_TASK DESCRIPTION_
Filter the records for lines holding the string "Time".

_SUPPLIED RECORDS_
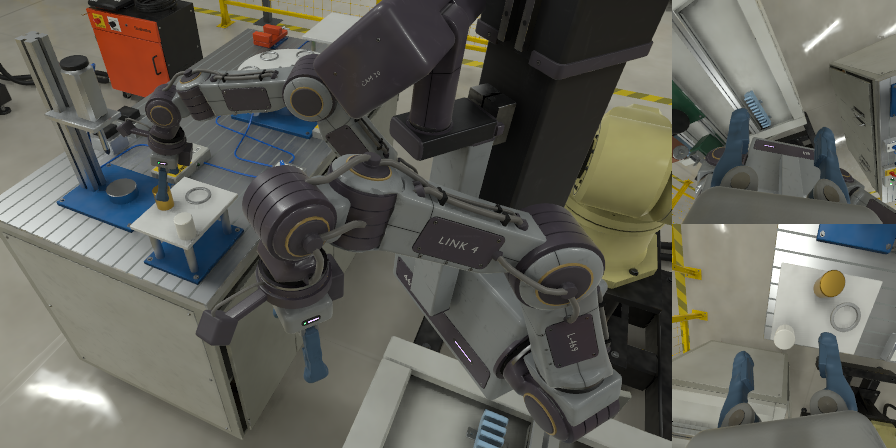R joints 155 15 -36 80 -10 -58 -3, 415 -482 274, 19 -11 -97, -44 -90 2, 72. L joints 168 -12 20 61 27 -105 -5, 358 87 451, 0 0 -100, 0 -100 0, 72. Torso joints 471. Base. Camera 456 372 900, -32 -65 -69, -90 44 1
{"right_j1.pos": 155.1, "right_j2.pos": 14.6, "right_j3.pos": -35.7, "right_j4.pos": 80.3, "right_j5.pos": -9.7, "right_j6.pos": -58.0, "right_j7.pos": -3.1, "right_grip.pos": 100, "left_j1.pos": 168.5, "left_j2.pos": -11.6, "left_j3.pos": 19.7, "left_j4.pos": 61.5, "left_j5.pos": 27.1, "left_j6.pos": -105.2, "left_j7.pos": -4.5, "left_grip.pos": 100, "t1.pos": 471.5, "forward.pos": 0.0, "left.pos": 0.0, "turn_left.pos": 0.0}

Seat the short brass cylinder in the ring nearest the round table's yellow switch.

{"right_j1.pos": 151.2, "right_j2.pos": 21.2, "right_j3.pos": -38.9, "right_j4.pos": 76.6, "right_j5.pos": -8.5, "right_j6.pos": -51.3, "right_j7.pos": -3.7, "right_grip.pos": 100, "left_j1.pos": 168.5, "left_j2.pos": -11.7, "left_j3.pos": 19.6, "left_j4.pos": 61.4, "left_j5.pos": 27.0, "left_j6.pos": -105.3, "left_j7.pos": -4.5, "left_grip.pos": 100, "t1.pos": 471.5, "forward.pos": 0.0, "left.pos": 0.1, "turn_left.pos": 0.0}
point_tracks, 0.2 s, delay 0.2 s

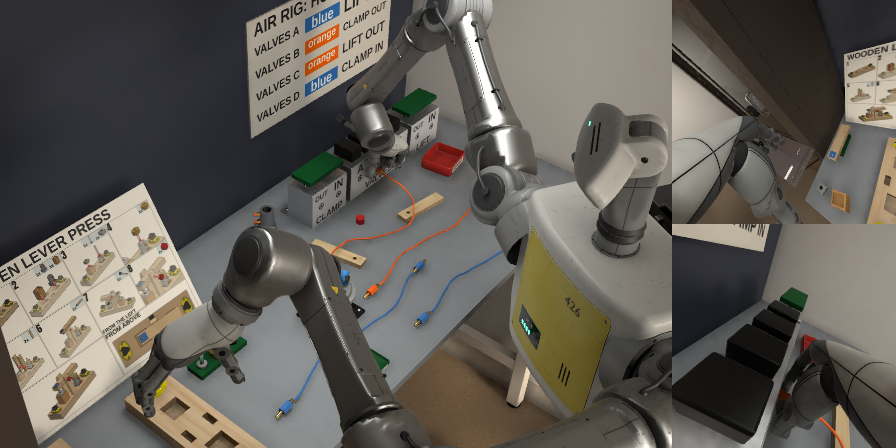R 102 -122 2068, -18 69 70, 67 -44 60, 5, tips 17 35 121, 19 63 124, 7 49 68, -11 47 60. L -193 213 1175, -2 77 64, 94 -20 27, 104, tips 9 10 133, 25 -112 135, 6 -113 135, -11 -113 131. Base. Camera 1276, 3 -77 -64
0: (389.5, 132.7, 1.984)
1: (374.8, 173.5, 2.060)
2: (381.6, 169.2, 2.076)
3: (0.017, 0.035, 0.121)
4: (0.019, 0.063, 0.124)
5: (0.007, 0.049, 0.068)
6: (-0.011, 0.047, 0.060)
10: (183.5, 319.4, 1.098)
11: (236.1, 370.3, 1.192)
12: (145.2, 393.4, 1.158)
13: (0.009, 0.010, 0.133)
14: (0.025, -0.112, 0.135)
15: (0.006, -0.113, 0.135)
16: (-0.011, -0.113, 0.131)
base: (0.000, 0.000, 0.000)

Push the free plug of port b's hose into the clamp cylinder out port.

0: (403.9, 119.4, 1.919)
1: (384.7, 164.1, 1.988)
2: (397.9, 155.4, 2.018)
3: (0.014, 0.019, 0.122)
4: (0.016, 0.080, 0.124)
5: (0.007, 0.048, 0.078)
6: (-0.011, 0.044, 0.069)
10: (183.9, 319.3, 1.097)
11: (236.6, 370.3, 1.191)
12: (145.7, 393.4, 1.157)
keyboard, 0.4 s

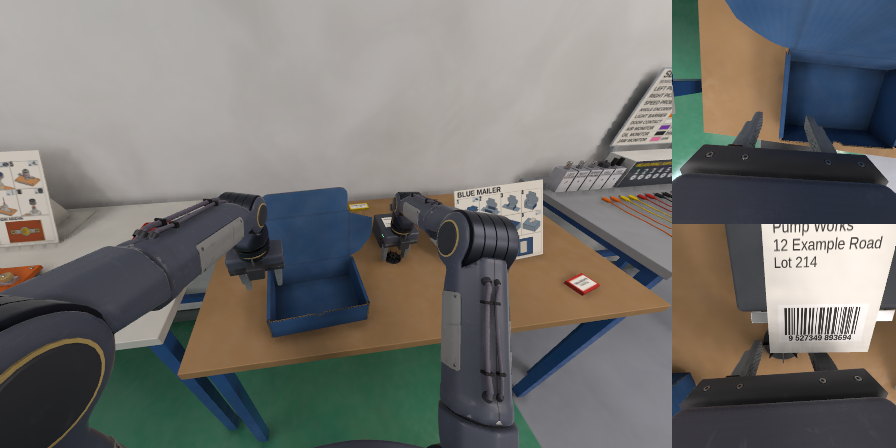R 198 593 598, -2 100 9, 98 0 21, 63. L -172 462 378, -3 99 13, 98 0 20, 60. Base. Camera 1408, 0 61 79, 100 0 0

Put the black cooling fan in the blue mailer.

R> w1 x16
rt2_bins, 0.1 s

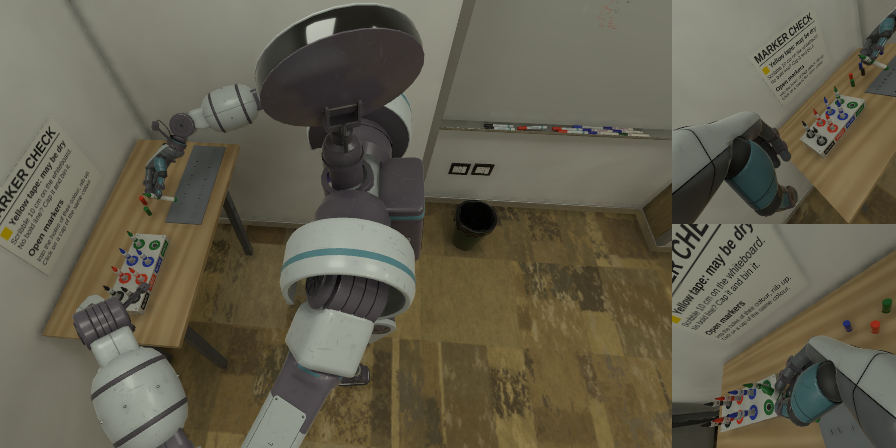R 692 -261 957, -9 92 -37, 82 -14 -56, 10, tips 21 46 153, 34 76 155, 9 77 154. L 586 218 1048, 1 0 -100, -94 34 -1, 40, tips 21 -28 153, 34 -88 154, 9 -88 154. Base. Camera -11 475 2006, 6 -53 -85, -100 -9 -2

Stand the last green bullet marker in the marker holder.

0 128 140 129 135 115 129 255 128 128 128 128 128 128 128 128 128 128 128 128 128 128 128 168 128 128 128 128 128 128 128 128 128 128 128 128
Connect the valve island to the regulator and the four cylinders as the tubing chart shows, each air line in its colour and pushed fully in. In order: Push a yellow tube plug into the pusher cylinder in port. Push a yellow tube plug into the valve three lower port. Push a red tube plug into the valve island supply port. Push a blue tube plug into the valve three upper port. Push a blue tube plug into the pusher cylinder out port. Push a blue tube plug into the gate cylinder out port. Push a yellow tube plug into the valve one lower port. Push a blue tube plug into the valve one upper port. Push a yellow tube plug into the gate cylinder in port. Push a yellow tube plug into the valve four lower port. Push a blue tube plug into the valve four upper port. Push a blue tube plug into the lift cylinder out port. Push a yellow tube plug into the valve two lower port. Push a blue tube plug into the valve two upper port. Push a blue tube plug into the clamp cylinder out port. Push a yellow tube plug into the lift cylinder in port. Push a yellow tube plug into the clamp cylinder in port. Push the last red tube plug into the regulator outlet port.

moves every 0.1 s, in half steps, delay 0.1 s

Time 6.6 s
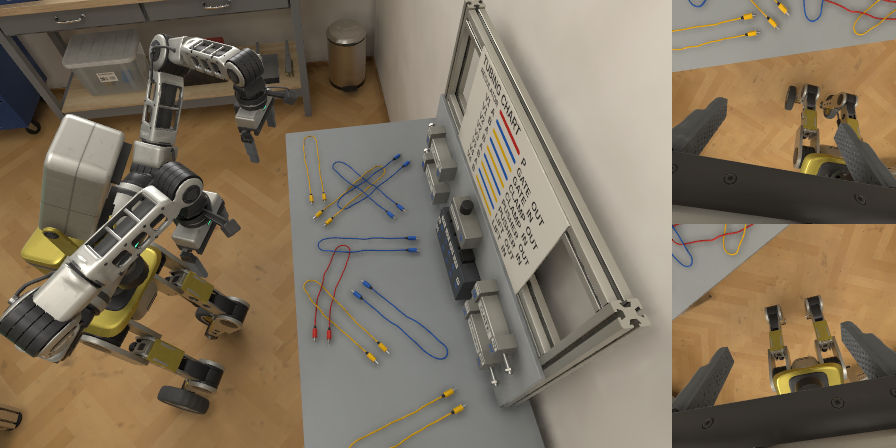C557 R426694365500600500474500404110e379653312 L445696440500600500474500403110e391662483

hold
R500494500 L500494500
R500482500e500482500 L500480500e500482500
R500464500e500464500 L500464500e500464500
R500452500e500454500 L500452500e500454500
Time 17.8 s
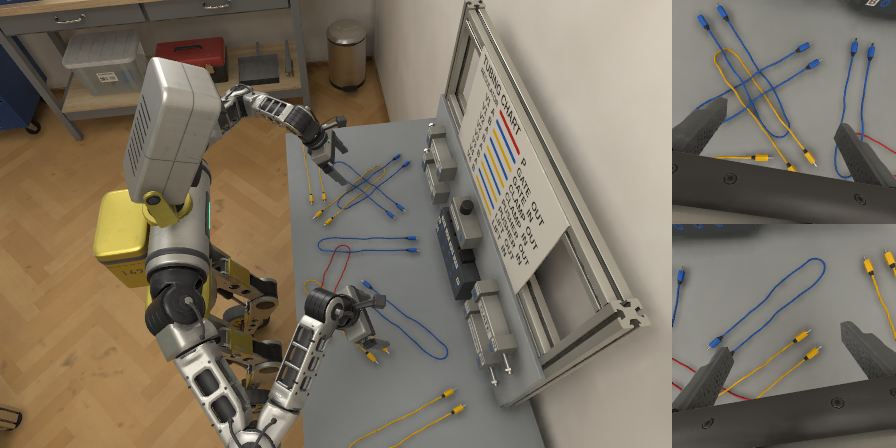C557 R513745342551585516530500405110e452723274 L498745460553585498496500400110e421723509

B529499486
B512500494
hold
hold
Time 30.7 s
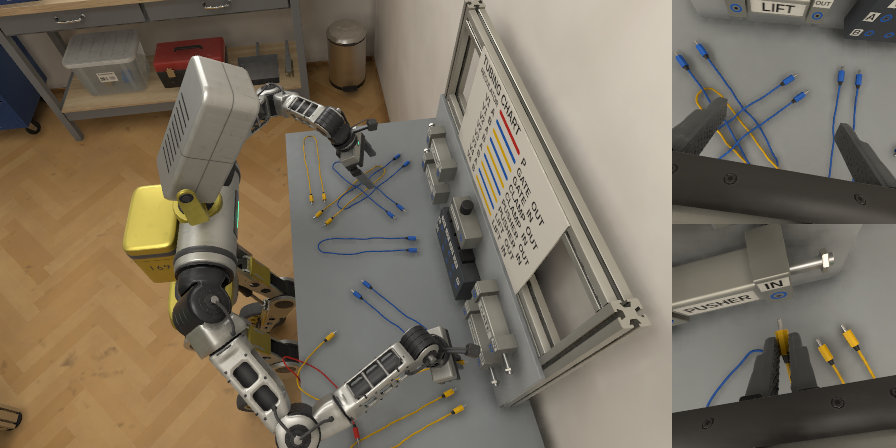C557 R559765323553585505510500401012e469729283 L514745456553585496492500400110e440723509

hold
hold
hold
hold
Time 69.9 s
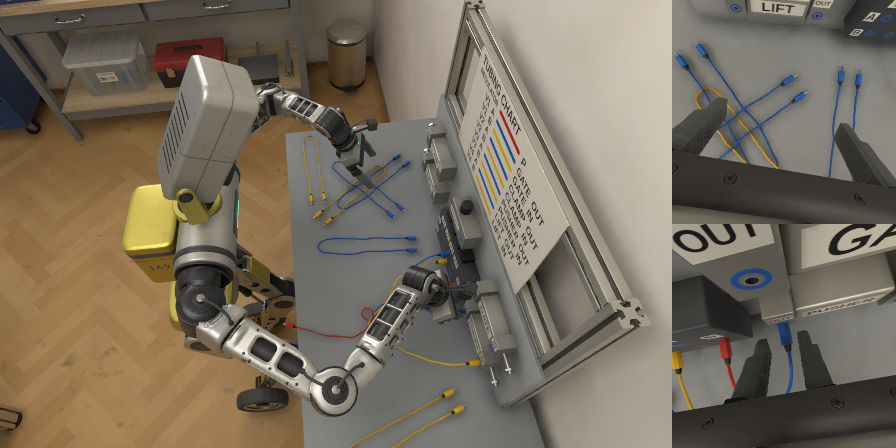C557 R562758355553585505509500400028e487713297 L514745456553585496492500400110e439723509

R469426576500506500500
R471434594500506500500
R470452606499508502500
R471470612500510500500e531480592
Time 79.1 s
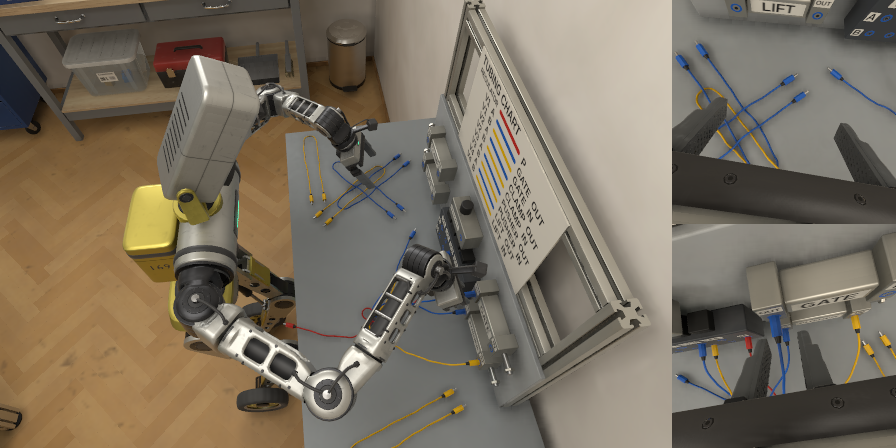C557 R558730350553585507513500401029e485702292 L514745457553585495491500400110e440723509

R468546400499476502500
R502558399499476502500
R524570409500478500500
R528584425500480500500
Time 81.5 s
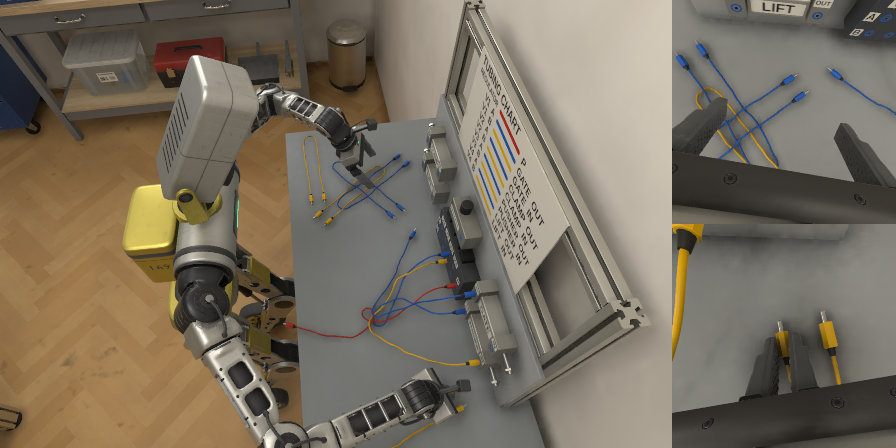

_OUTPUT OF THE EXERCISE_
Time 6.6 s
Time 17.8 s
Time 30.7 s
Time 69.9 s
Time 79.1 s
Time 81.5 s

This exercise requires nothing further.